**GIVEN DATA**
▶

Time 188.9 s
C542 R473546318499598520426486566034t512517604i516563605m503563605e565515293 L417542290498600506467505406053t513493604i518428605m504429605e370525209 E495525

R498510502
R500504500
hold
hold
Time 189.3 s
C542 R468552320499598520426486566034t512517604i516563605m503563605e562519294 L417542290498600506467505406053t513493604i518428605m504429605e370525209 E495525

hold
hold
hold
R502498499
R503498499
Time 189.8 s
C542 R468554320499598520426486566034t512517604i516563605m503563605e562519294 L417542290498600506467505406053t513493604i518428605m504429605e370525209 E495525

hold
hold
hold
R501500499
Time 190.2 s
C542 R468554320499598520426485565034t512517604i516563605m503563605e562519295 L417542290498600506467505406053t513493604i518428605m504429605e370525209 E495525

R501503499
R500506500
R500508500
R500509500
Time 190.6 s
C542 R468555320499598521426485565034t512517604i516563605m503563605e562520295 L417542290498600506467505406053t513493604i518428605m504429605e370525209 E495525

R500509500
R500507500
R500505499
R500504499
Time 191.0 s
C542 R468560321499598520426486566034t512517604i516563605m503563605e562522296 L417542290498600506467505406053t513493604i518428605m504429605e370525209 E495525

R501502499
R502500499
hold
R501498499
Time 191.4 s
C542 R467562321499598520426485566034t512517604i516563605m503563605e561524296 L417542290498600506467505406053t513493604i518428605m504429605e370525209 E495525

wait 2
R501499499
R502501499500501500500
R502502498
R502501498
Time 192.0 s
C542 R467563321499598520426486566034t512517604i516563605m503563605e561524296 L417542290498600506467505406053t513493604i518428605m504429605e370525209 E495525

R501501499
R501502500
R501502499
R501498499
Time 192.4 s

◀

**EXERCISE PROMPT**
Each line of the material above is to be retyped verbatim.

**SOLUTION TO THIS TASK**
Time 188.9 s
C542 R473546318499598520426486566034t512517604i516563605m503563605e565515293 L417542290498600506467505406053t513493604i518428605m504429605e370525209 E495525

R498510502
R500504500
hold
hold
Time 189.3 s
C542 R468552320499598520426486566034t512517604i516563605m503563605e562519294 L417542290498600506467505406053t513493604i518428605m504429605e370525209 E495525

hold
hold
hold
R502498499
R503498499
Time 189.8 s
C542 R468554320499598520426486566034t512517604i516563605m503563605e562519294 L417542290498600506467505406053t513493604i518428605m504429605e370525209 E495525

hold
hold
hold
R501500499
Time 190.2 s
C542 R468554320499598520426485565034t512517604i516563605m503563605e562519295 L417542290498600506467505406053t513493604i518428605m504429605e370525209 E495525

R501503499
R500506500
R500508500
R500509500
Time 190.6 s
C542 R468555320499598521426485565034t512517604i516563605m503563605e562520295 L417542290498600506467505406053t513493604i518428605m504429605e370525209 E495525

R500509500
R500507500
R500505499
R500504499
Time 191.0 s
C542 R468560321499598520426486566034t512517604i516563605m503563605e562522296 L417542290498600506467505406053t513493604i518428605m504429605e370525209 E495525

R501502499
R502500499
hold
R501498499
Time 191.4 s
C542 R467562321499598520426485566034t512517604i516563605m503563605e561524296 L417542290498600506467505406053t513493604i518428605m504429605e370525209 E495525

wait 2
R501499499
R502501499500501500500
R502502498
R502501498
Time 192.0 s
C542 R467563321499598520426486566034t512517604i516563605m503563605e561524296 L417542290498600506467505406053t513493604i518428605m504429605e370525209 E495525

R501501499
R501502500
R501502499
R501498499
Time 192.4 s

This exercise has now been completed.